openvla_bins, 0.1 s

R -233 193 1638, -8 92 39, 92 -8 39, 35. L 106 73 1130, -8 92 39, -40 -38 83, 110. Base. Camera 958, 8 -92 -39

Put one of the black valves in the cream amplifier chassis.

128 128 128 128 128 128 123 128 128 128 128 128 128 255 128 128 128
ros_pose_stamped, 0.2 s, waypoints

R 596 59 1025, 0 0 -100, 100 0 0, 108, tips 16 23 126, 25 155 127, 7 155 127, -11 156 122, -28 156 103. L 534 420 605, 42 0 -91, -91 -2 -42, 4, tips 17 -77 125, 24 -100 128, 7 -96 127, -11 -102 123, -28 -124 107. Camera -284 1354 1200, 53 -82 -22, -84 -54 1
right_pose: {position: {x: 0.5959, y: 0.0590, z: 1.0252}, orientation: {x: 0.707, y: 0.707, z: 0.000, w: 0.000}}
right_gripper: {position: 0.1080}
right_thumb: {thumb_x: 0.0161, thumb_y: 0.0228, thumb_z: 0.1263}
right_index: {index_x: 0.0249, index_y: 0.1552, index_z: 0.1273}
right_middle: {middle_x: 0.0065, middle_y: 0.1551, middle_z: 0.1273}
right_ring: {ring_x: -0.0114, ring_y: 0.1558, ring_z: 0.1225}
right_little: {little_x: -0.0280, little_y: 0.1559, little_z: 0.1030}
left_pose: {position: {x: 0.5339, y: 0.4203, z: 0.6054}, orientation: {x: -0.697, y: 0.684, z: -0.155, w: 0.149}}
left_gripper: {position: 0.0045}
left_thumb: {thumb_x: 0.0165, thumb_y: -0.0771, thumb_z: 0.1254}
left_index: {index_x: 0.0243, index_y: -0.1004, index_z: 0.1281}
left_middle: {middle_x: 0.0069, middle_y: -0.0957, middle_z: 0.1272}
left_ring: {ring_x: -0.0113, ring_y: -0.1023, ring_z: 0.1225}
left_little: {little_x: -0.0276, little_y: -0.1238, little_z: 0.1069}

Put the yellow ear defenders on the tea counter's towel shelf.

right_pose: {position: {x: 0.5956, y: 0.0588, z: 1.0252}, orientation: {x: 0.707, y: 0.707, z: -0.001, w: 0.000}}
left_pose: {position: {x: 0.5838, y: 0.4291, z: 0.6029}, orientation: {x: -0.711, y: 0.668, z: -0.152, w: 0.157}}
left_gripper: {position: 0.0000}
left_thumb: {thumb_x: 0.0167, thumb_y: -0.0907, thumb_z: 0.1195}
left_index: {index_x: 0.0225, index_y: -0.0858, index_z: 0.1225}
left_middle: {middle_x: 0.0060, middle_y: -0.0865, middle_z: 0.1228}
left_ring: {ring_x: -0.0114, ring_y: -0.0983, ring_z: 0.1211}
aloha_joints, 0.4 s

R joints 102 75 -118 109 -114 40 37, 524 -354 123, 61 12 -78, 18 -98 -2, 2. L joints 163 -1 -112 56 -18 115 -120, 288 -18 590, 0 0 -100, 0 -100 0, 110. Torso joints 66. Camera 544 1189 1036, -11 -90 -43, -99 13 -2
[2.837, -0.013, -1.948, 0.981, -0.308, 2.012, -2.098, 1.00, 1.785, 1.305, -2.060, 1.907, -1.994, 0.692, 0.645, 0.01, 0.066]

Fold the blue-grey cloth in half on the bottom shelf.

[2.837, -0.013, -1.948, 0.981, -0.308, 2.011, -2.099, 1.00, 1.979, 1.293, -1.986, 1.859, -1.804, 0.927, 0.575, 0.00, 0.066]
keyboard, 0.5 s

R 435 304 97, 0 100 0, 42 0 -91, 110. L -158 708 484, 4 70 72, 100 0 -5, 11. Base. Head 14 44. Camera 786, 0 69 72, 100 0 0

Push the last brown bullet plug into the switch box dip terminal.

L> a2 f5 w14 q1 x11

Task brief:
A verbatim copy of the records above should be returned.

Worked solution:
openvla_bins, 0.1 s

R -233 193 1638, -8 92 39, 92 -8 39, 35. L 106 73 1130, -8 92 39, -40 -38 83, 110. Base. Camera 958, 8 -92 -39

Put one of the black valves in the cream amplifier chassis.

128 128 128 128 128 128 123 128 128 128 128 128 128 255 128 128 128
ros_pose_stamped, 0.2 s, waypoints

R 596 59 1025, 0 0 -100, 100 0 0, 108, tips 16 23 126, 25 155 127, 7 155 127, -11 156 122, -28 156 103. L 534 420 605, 42 0 -91, -91 -2 -42, 4, tips 17 -77 125, 24 -100 128, 7 -96 127, -11 -102 123, -28 -124 107. Camera -284 1354 1200, 53 -82 -22, -84 -54 1
right_pose: {position: {x: 0.5959, y: 0.0590, z: 1.0252}, orientation: {x: 0.707, y: 0.707, z: 0.000, w: 0.000}}
right_gripper: {position: 0.1080}
right_thumb: {thumb_x: 0.0161, thumb_y: 0.0228, thumb_z: 0.1263}
right_index: {index_x: 0.0249, index_y: 0.1552, index_z: 0.1273}
right_middle: {middle_x: 0.0065, middle_y: 0.1551, middle_z: 0.1273}
right_ring: {ring_x: -0.0114, ring_y: 0.1558, ring_z: 0.1225}
right_little: {little_x: -0.0280, little_y: 0.1559, little_z: 0.1030}
left_pose: {position: {x: 0.5339, y: 0.4203, z: 0.6054}, orientation: {x: -0.697, y: 0.684, z: -0.155, w: 0.149}}
left_gripper: {position: 0.0045}
left_thumb: {thumb_x: 0.0165, thumb_y: -0.0771, thumb_z: 0.1254}
left_index: {index_x: 0.0243, index_y: -0.1004, index_z: 0.1281}
left_middle: {middle_x: 0.0069, middle_y: -0.0957, middle_z: 0.1272}
left_ring: {ring_x: -0.0113, ring_y: -0.1023, ring_z: 0.1225}
left_little: {little_x: -0.0276, little_y: -0.1238, little_z: 0.1069}

Put the yellow ear defenders on the tea counter's towel shelf.

right_pose: {position: {x: 0.5956, y: 0.0588, z: 1.0252}, orientation: {x: 0.707, y: 0.707, z: -0.001, w: 0.000}}
left_pose: {position: {x: 0.5838, y: 0.4291, z: 0.6029}, orientation: {x: -0.711, y: 0.668, z: -0.152, w: 0.157}}
left_gripper: {position: 0.0000}
left_thumb: {thumb_x: 0.0167, thumb_y: -0.0907, thumb_z: 0.1195}
left_index: {index_x: 0.0225, index_y: -0.0858, index_z: 0.1225}
left_middle: {middle_x: 0.0060, middle_y: -0.0865, middle_z: 0.1228}
left_ring: {ring_x: -0.0114, ring_y: -0.0983, ring_z: 0.1211}
aloha_joints, 0.4 s

R joints 102 75 -118 109 -114 40 37, 524 -354 123, 61 12 -78, 18 -98 -2, 2. L joints 163 -1 -112 56 -18 115 -120, 288 -18 590, 0 0 -100, 0 -100 0, 110. Torso joints 66. Camera 544 1189 1036, -11 -90 -43, -99 13 -2
[2.837, -0.013, -1.948, 0.981, -0.308, 2.012, -2.098, 1.00, 1.785, 1.305, -2.060, 1.907, -1.994, 0.692, 0.645, 0.01, 0.066]

Fold the blue-grey cloth in half on the bottom shelf.

[2.837, -0.013, -1.948, 0.981, -0.308, 2.011, -2.099, 1.00, 1.979, 1.293, -1.986, 1.859, -1.804, 0.927, 0.575, 0.00, 0.066]
keyboard, 0.5 s

R 435 304 97, 0 100 0, 42 0 -91, 110. L -158 708 484, 4 70 72, 100 0 -5, 11. Base. Head 14 44. Camera 786, 0 69 72, 100 0 0

Push the last brown bullet plug into the switch box dip terminal.

L> a2 f5 w14 q1 x11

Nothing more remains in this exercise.